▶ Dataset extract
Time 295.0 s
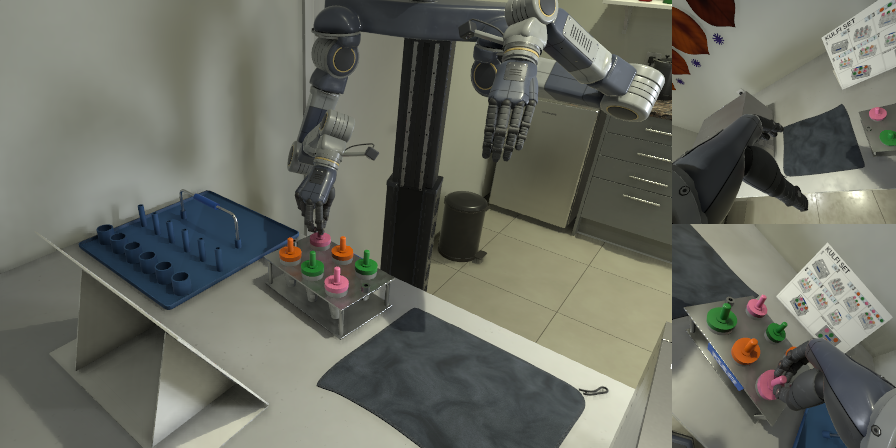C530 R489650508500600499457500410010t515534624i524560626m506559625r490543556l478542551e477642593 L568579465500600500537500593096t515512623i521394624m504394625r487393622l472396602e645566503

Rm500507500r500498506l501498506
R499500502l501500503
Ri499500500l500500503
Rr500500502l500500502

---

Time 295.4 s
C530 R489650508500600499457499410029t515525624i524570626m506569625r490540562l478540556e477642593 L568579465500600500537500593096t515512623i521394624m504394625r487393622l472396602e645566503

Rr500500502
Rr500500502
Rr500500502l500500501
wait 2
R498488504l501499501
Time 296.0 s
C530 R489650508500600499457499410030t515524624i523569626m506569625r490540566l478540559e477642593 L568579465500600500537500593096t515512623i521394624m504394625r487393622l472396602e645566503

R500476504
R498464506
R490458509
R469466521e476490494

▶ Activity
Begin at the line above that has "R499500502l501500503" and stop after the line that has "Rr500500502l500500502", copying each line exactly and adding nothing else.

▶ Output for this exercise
R499500502l501500503
Ri499500500l500500503
Rr500500502l500500502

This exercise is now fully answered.